Tell The Truth …

Wow, that can be a little scary.

I mean, who’s truth?

 
I am quick with the ‘truths’ I see in you, what you might change, how you might be better, do better… blah… blah.

But what is that saying about me? Do I have the courage to sit with the reflection of what I see or say?

Am I willing to recognize myself in that person, at that moment?

Can I do anything to change it?

 
Just for the record, reflection, as I’m using it, is not a denigration of self. It is the capacity to see oneself without judgement. Accountability strengthens me.

And the funny (not haha) thing is that a split-second emotional reaction can be the buzzing neon sign pointing out a thing I could learn about Me. If I’m fixated on you, well, I’m wasting the precious time and energy I could be using in this life to grow.

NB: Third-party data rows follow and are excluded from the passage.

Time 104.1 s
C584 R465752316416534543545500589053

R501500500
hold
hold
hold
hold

Accountability is the thing that tills my inner soil. With newly turned soil I am able to feel the seeds of mis-guided projections and perceptions sown in my long ago past. Today one of them broke through.

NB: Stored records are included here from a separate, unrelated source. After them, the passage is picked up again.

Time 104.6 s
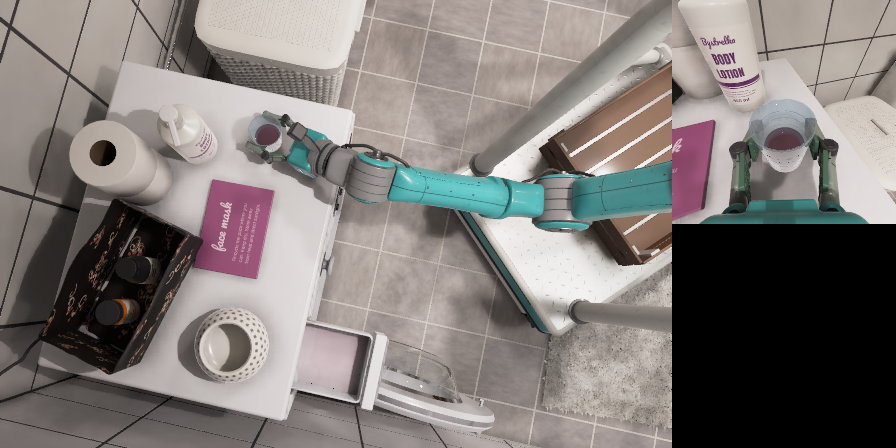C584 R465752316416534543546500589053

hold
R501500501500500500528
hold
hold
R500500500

As her metaphorical little green head crested through a crack in my heart, I couldn’t deny her any longer. I had to accept the truth that something I said to someone wasn’t in my integrity.

Where did it come from? This was mine, not theirs. Their role had nothing to do with my reaction. I tussled with that for a second or two, then… I got it. This is my dirty porch to sweep, no one else’s.

Yep, telling the truth to myself can be the hardest of all.

 
I would have to admit to my smallness, my fears, my hidden agendas in the presence of the one being judged, into whose life I had inserted my opinion, who’s personal authority I may have knee-capped. Whoa, scary stuff.

And yet, accountability is the only road left for me to walk. As I write, feelings of tenderness and self-acceptance are settling in. Baby steps. Growth, I remind myself, happens when one is ready.

Today I was ready.

 
Grabbing up my phone, I called. Truth seemed to envelop us through the vibratory frequency of intention. I owned my behavior. We were both able to speak of our fears, realize our very human silliness, share a chuckle, let it all go, and start over.

My actions have added a new layer of conscious understanding, while my words have given new direction to the unfolding trajectory of my life.

Whew! Truth seems to be the best-lit path home.

Let your heart teach your thoughts to speak the words that reveal your authentic truth.

Sweet mystery!

 
This essence of you reverberates into infinity.